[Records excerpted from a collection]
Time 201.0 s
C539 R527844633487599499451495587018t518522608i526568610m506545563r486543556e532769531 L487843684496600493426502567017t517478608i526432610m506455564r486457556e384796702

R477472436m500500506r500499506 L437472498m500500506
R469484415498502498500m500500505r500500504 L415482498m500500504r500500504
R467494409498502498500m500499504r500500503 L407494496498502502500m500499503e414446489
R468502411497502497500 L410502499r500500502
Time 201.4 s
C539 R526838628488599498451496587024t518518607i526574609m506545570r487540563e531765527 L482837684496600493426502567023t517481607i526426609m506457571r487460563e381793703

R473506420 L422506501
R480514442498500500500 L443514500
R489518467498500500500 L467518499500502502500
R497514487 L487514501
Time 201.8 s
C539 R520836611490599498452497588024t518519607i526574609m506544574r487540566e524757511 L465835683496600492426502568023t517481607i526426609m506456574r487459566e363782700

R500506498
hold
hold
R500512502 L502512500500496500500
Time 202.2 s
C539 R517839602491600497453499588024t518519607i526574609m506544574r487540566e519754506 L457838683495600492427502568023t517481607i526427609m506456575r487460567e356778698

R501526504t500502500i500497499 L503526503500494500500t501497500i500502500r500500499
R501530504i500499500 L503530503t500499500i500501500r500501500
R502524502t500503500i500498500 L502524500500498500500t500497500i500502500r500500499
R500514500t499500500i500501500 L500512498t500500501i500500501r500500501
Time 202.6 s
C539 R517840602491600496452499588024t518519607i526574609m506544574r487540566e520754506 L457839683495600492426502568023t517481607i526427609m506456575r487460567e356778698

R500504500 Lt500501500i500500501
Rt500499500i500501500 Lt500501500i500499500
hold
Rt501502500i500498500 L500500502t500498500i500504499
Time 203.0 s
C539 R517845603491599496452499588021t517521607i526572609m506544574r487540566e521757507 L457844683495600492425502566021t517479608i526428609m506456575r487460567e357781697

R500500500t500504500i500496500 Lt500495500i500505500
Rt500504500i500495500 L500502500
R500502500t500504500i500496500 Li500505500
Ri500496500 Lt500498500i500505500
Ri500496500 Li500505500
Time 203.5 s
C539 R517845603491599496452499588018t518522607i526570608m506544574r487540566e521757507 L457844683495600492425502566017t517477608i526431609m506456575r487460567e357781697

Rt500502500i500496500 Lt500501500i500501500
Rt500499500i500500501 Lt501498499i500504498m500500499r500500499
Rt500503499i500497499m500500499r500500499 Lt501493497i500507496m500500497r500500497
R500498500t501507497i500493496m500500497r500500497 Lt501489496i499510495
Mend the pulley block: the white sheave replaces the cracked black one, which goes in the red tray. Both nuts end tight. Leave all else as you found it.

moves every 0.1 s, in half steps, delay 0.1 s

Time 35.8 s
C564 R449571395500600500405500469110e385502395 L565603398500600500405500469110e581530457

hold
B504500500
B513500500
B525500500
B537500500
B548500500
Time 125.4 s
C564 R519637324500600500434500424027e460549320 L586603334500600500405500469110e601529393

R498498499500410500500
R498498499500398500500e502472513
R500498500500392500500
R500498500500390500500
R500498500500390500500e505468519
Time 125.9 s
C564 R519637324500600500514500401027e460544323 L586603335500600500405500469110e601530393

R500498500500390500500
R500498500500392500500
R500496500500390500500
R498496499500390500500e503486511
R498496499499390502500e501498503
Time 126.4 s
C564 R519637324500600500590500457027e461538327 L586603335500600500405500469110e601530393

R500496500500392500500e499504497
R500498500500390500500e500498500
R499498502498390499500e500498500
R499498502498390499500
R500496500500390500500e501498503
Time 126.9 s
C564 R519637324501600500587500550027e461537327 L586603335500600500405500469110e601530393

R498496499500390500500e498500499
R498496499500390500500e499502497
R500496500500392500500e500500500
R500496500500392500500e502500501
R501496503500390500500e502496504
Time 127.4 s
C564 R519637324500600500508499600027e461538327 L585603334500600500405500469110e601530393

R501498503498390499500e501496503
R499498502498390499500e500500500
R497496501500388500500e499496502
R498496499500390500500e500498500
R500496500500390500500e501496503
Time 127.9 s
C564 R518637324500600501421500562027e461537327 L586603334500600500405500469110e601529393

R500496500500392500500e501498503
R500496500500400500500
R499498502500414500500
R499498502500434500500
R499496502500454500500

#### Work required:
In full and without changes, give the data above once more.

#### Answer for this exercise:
Time 201.0 s
C539 R527844633487599499451495587018t518522608i526568610m506545563r486543556e532769531 L487843684496600493426502567017t517478608i526432610m506455564r486457556e384796702

R477472436m500500506r500499506 L437472498m500500506
R469484415498502498500m500500505r500500504 L415482498m500500504r500500504
R467494409498502498500m500499504r500500503 L407494496498502502500m500499503e414446489
R468502411497502497500 L410502499r500500502
Time 201.4 s
C539 R526838628488599498451496587024t518518607i526574609m506545570r487540563e531765527 L482837684496600493426502567023t517481607i526426609m506457571r487460563e381793703

R473506420 L422506501
R480514442498500500500 L443514500
R489518467498500500500 L467518499500502502500
R497514487 L487514501
Time 201.8 s
C539 R520836611490599498452497588024t518519607i526574609m506544574r487540566e524757511 L465835683496600492426502568023t517481607i526426609m506456574r487459566e363782700

R500506498
hold
hold
R500512502 L502512500500496500500
Time 202.2 s
C539 R517839602491600497453499588024t518519607i526574609m506544574r487540566e519754506 L457838683495600492427502568023t517481607i526427609m506456575r487460567e356778698

R501526504t500502500i500497499 L503526503500494500500t501497500i500502500r500500499
R501530504i500499500 L503530503t500499500i500501500r500501500
R502524502t500503500i500498500 L502524500500498500500t500497500i500502500r500500499
R500514500t499500500i500501500 L500512498t500500501i500500501r500500501
Time 202.6 s
C539 R517840602491600496452499588024t518519607i526574609m506544574r487540566e520754506 L457839683495600492426502568023t517481607i526427609m506456575r487460567e356778698

R500504500 Lt500501500i500500501
Rt500499500i500501500 Lt500501500i500499500
hold
Rt501502500i500498500 L500500502t500498500i500504499
Time 203.0 s
C539 R517845603491599496452499588021t517521607i526572609m506544574r487540566e521757507 L457844683495600492425502566021t517479608i526428609m506456575r487460567e357781697

R500500500t500504500i500496500 Lt500495500i500505500
Rt500504500i500495500 L500502500
R500502500t500504500i500496500 Li500505500
Ri500496500 Lt500498500i500505500
Ri500496500 Li500505500
Time 203.5 s
C539 R517845603491599496452499588018t518522607i526570608m506544574r487540566e521757507 L457844683495600492425502566017t517477608i526431609m506456575r487460567e357781697

Rt500502500i500496500 Lt500501500i500501500
Rt500499500i500500501 Lt501498499i500504498m500500499r500500499
Rt500503499i500497499m500500499r500500499 Lt501493497i500507496m500500497r500500497
R500498500t501507497i500493496m500500497r500500497 Lt501489496i499510495
Mend the pulley block: the white sheave replaces the cracked black one, which goes in the red tray. Both nuts end tight. Leave all else as you found it.

moves every 0.1 s, in half steps, delay 0.1 s

Time 35.8 s
C564 R449571395500600500405500469110e385502395 L565603398500600500405500469110e581530457

hold
B504500500
B513500500
B525500500
B537500500
B548500500
Time 125.4 s
C564 R519637324500600500434500424027e460549320 L586603334500600500405500469110e601529393

R498498499500410500500
R498498499500398500500e502472513
R500498500500392500500
R500498500500390500500
R500498500500390500500e505468519
Time 125.9 s
C564 R519637324500600500514500401027e460544323 L586603335500600500405500469110e601530393

R500498500500390500500
R500498500500392500500
R500496500500390500500
R498496499500390500500e503486511
R498496499499390502500e501498503
Time 126.4 s
C564 R519637324500600500590500457027e461538327 L586603335500600500405500469110e601530393

R500496500500392500500e499504497
R500498500500390500500e500498500
R499498502498390499500e500498500
R499498502498390499500
R500496500500390500500e501498503
Time 126.9 s
C564 R519637324501600500587500550027e461537327 L586603335500600500405500469110e601530393

R498496499500390500500e498500499
R498496499500390500500e499502497
R500496500500392500500e500500500
R500496500500392500500e502500501
R501496503500390500500e502496504
Time 127.4 s
C564 R519637324500600500508499600027e461538327 L585603334500600500405500469110e601530393

R501498503498390499500e501496503
R499498502498390499500e500500500
R497496501500388500500e499496502
R498496499500390500500e500498500
R500496500500390500500e501496503
Time 127.9 s
C564 R518637324500600501421500562027e461537327 L586603334500600500405500469110e601529393

R500496500500392500500e501498503
R500496500500400500500
R499498502500414500500
R499498502500434500500
R499496502500454500500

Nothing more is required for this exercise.